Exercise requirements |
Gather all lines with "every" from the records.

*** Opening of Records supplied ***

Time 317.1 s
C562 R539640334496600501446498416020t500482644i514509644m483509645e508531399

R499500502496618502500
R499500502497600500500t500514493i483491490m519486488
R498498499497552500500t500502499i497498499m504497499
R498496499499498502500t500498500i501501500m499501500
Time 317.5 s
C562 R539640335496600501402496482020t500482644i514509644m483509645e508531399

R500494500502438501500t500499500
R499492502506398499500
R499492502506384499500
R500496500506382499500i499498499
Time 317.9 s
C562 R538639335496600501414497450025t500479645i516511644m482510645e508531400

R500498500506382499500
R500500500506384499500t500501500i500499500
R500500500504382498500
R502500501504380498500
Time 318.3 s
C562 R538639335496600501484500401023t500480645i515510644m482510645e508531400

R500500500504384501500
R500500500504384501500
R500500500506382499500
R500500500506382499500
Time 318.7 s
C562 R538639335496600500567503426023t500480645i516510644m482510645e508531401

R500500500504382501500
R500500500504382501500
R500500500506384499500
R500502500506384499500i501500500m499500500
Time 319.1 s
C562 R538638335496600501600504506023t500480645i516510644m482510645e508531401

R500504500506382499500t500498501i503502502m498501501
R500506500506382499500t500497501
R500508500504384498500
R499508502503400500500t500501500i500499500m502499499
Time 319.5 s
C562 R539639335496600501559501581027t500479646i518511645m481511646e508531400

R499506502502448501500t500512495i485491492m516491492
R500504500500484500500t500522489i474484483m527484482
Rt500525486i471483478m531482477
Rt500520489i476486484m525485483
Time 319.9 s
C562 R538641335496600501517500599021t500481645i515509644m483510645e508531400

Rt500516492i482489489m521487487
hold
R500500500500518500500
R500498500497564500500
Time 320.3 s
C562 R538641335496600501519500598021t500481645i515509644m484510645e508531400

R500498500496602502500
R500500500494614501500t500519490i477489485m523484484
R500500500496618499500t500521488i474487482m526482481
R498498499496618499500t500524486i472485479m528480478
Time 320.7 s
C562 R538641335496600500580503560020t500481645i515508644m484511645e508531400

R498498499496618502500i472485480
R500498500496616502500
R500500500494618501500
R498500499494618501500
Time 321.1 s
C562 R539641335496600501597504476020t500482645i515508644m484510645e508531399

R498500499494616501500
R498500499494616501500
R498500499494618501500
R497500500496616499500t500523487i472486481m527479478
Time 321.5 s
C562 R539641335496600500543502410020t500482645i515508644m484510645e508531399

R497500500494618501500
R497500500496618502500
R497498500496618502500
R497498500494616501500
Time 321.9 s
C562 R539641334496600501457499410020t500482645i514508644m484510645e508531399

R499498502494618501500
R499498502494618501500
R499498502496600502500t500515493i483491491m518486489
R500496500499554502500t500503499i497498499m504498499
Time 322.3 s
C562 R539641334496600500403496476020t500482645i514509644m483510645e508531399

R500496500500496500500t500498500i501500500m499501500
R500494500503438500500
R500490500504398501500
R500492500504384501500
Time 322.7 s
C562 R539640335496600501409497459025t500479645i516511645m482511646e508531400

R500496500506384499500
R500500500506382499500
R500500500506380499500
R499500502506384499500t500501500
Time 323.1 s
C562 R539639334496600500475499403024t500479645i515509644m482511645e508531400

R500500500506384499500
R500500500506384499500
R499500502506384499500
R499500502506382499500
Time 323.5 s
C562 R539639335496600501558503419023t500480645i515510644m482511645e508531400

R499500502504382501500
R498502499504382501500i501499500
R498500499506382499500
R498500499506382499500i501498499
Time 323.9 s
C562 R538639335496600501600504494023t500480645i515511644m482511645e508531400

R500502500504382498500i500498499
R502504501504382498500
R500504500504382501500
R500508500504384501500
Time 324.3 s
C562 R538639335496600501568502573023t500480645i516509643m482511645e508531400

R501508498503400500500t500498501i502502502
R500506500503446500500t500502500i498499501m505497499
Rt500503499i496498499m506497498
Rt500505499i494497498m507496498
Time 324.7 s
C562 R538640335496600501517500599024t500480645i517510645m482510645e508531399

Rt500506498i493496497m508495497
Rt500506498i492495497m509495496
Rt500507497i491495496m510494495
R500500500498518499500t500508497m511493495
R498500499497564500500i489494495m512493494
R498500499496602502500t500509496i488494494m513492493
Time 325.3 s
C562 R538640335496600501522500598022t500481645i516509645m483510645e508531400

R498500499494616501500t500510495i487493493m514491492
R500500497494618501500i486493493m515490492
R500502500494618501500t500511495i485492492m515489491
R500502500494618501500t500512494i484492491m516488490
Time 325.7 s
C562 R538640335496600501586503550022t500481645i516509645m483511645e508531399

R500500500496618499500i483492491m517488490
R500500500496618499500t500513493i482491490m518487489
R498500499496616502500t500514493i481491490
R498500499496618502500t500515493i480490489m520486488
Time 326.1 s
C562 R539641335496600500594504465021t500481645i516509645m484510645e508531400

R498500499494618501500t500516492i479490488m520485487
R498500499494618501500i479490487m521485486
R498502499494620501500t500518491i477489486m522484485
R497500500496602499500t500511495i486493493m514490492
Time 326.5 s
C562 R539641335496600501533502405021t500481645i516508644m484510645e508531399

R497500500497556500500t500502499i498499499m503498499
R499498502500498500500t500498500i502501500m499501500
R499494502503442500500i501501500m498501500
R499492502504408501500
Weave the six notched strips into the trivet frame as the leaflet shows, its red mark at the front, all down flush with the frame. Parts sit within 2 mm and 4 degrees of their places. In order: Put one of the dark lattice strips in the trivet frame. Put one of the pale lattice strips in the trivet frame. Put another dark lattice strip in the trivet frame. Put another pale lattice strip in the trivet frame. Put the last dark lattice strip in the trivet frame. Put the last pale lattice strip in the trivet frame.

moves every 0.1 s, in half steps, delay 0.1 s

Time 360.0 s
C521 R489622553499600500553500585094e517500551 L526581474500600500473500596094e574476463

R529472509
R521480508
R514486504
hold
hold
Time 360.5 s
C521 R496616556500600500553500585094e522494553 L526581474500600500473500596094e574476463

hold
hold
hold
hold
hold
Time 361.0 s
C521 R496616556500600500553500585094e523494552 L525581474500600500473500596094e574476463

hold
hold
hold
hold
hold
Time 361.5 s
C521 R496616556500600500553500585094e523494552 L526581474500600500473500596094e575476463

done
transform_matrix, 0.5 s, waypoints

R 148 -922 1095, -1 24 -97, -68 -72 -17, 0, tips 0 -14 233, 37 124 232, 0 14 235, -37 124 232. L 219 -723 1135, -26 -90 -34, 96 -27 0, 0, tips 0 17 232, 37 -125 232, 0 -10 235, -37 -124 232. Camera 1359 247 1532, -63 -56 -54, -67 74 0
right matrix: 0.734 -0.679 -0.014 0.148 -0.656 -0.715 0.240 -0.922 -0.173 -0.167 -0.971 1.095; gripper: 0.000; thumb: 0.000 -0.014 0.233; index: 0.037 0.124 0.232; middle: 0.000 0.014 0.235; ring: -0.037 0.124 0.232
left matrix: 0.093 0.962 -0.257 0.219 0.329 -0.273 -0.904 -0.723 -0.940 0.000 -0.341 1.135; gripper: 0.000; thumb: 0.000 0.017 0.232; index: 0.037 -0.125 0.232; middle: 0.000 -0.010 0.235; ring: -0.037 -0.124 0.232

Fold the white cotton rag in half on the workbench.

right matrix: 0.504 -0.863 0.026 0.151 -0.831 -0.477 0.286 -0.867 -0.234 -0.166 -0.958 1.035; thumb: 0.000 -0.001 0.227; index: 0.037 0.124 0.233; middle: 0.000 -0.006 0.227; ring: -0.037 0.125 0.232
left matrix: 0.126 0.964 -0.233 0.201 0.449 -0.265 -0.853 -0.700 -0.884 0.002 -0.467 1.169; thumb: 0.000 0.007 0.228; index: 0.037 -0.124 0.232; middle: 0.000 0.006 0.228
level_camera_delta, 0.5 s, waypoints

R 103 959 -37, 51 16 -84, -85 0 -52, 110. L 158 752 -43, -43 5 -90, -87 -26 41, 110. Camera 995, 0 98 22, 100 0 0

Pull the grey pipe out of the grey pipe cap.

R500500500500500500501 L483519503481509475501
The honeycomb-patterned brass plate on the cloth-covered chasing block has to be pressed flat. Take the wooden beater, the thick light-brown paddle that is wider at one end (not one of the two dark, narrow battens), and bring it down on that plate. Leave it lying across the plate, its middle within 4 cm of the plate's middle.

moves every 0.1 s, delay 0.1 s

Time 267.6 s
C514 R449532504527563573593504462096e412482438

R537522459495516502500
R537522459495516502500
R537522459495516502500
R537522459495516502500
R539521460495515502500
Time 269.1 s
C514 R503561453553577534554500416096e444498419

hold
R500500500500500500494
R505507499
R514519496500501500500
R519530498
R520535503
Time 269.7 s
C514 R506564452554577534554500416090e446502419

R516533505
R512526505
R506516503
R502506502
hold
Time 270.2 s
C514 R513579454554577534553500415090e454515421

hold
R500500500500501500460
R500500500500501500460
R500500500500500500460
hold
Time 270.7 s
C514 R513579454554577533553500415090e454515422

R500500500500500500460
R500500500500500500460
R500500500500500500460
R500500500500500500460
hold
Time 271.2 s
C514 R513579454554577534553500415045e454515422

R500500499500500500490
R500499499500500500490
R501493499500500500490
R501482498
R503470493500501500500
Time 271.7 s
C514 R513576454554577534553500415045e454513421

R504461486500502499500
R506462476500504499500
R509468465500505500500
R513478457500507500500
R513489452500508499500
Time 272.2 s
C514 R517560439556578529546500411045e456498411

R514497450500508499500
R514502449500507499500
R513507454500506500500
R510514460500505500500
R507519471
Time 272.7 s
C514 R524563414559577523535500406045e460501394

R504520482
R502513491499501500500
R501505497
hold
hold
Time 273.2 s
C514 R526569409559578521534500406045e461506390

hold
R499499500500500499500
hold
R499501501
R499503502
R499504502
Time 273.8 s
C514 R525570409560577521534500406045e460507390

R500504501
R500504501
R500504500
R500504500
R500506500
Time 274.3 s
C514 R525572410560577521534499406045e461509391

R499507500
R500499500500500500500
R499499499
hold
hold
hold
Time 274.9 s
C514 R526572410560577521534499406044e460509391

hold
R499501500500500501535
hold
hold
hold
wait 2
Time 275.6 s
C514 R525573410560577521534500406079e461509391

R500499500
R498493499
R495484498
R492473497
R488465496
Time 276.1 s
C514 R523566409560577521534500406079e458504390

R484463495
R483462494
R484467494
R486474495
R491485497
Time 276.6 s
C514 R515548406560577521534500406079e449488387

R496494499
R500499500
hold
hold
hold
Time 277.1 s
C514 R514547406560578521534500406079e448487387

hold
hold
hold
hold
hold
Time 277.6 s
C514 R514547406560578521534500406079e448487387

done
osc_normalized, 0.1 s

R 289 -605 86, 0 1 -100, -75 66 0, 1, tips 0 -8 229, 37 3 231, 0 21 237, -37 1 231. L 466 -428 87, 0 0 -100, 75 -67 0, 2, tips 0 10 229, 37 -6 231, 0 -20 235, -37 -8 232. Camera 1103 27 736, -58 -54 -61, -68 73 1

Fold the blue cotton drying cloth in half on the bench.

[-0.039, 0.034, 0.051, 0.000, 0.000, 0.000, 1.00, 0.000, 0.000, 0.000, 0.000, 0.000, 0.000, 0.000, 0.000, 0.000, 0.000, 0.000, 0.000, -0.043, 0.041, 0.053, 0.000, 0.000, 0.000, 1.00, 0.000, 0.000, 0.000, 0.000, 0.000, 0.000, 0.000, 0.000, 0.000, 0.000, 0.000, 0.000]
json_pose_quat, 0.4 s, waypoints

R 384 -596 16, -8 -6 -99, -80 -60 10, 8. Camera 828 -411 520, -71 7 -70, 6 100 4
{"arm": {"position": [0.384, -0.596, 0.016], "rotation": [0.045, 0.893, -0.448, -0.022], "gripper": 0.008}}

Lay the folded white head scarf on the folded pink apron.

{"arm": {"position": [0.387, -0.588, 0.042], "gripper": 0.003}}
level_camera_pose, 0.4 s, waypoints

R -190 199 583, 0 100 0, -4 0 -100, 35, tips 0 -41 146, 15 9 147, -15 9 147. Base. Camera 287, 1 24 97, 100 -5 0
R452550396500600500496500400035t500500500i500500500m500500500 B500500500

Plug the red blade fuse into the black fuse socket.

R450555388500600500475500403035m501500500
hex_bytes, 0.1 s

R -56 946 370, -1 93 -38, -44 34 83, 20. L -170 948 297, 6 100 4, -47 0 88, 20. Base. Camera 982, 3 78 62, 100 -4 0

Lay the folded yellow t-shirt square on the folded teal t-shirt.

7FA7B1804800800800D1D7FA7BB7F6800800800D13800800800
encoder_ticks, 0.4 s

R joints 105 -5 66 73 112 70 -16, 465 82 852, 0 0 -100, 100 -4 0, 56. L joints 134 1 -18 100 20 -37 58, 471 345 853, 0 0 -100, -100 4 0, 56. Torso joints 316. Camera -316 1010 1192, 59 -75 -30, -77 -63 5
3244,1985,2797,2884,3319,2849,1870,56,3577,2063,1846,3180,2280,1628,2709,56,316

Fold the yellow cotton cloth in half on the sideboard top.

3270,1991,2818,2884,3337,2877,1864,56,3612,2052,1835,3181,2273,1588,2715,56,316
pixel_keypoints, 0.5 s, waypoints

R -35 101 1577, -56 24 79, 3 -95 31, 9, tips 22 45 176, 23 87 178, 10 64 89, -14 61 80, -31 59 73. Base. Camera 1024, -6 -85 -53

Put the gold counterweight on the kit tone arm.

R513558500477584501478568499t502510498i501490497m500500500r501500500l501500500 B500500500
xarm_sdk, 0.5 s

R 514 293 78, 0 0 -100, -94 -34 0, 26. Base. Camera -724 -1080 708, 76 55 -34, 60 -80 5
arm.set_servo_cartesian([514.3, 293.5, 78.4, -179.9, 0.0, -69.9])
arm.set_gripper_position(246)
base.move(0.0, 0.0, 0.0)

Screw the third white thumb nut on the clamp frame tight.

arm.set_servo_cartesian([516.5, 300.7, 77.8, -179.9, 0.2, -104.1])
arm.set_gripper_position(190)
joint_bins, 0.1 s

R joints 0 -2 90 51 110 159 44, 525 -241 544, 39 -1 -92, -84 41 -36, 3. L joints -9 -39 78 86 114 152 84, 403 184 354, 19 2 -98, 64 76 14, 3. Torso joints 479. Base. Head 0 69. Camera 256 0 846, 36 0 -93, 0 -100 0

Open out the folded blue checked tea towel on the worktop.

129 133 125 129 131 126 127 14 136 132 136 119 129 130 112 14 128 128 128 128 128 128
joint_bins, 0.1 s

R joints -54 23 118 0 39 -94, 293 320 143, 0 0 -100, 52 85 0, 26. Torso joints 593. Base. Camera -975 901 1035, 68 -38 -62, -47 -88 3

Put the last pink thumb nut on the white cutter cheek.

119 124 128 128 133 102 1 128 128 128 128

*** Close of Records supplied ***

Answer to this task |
moves every 0.1 s, in half steps, delay 0.1 s
moves every 0.1 s, delay 0.1 s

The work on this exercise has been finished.